Poplar Lawn Historic District is a national historic district located in Petersburg, Virginia. The district is named after Petersburg's central park, which spans about two city blocks. In the early 19th century, it was often used as a military parade ground, but during the American Civil War, it became a tent-based detention center and hospital. Later, it became the site of civic celebrations, including possibly the first Memorial Day, on June 9, 1865. The district also includes 372 contributing buildings, mostly mid- to late-19th-century, single-family residences for middle and upper-middle-class families, some constructed of brick, others weatherboard frame, and later subdivided. Residential architectural styles include Greek Revival, Colonial Revival, Second Empire, and Italianate.

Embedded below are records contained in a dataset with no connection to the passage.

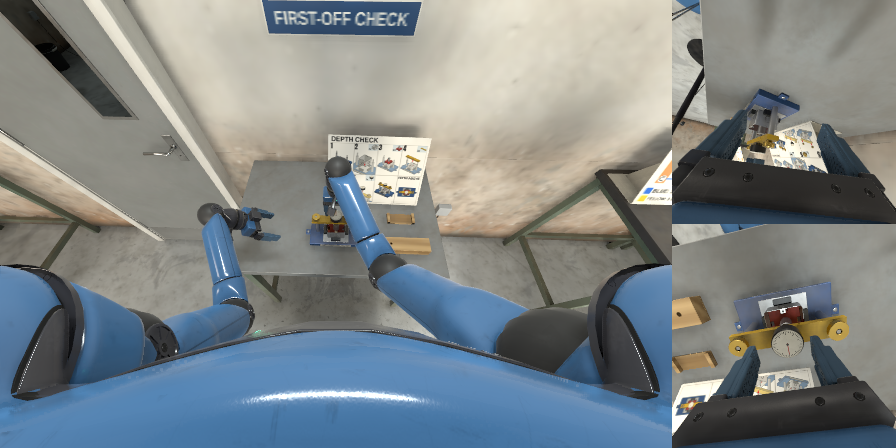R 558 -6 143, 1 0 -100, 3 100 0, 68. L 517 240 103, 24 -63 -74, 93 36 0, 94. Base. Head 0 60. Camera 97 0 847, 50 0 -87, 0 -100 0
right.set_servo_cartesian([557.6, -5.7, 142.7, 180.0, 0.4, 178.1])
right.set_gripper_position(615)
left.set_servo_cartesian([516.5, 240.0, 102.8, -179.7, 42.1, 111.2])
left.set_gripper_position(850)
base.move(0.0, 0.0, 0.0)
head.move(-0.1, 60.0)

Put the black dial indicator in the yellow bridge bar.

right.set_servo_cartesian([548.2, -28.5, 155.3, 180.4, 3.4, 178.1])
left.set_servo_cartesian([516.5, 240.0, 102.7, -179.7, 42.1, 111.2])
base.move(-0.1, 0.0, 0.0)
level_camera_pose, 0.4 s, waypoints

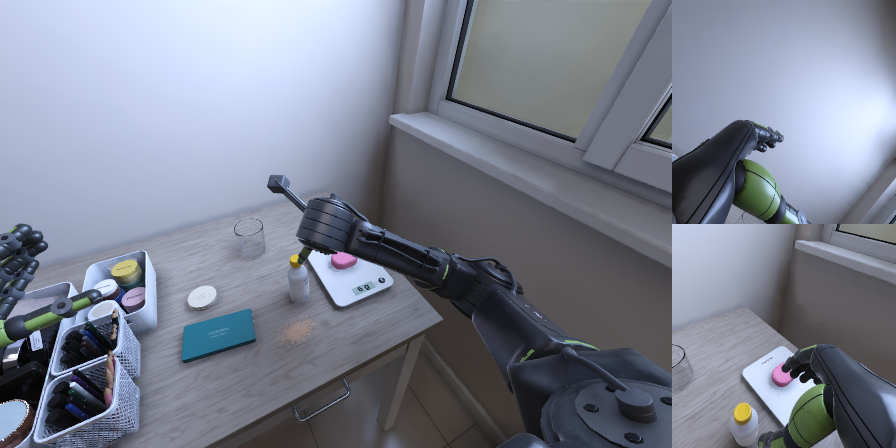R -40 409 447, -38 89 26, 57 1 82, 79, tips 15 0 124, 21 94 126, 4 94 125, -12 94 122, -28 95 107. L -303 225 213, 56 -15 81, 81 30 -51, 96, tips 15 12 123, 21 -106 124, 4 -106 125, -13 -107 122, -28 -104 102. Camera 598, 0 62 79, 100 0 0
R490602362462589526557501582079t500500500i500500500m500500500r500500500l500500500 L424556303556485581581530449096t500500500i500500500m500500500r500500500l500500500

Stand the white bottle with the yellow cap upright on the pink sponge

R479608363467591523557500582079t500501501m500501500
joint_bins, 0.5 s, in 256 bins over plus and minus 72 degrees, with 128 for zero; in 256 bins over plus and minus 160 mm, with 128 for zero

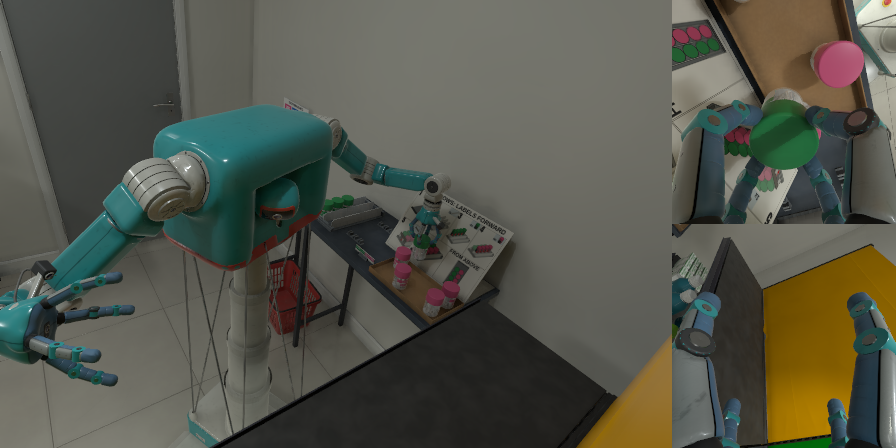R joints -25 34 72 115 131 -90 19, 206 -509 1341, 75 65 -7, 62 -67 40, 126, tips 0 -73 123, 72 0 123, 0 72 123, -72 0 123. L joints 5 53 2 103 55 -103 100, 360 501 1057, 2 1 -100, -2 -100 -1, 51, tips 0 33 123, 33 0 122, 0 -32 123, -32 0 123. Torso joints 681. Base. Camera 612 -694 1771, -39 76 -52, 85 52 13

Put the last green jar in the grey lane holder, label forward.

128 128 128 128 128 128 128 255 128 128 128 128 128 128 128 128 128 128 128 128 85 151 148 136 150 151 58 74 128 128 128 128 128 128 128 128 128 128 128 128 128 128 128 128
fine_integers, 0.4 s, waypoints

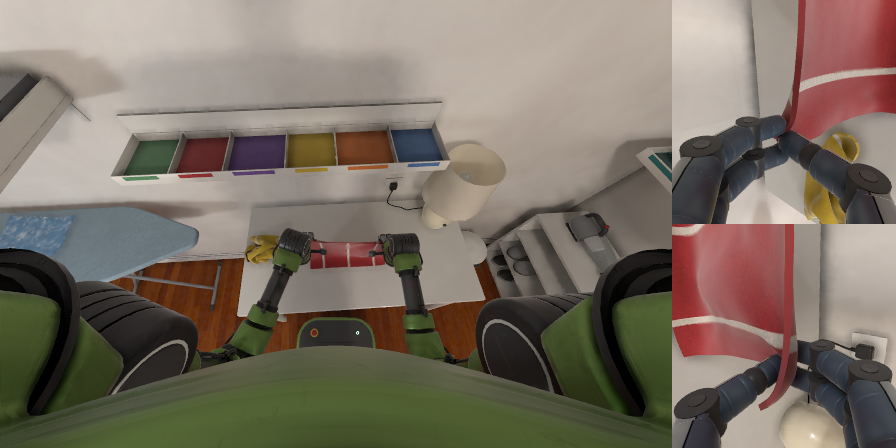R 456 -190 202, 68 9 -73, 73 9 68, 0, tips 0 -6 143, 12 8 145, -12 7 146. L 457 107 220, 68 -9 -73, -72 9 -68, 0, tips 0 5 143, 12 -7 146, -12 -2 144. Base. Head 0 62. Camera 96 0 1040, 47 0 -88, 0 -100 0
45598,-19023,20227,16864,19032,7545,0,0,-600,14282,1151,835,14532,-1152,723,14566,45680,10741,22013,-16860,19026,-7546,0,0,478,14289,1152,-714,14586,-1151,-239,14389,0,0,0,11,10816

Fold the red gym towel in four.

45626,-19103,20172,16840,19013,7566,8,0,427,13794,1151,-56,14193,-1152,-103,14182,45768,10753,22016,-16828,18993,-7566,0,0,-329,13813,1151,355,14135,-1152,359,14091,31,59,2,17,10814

Notable buildings include the Bolling-Zimmer House (c. 1830), St. Stephen's Church (c. 1912), Zion Baptist Church (c. 1880s), William T. Double House (c. 1855), the Waterworks (1856), Dr. Robert Broadnax House (1858), Market Street Methodist Church Parsonage (c. 1905), Maurice Finn House (c. 1904), and the Frank M. D'Alton Double House (c. 1911).

Poplar Lawn Park features a stone basin of uncertain age that is five feet across, and with an oval-shaped depression a foot wide and a foot deep. It is traditionally known as "Pocahontas' bath", though there is no proof she ever used it.

It was listed on the National Register of Historic Places in 1980, with a boundary increase in 2006.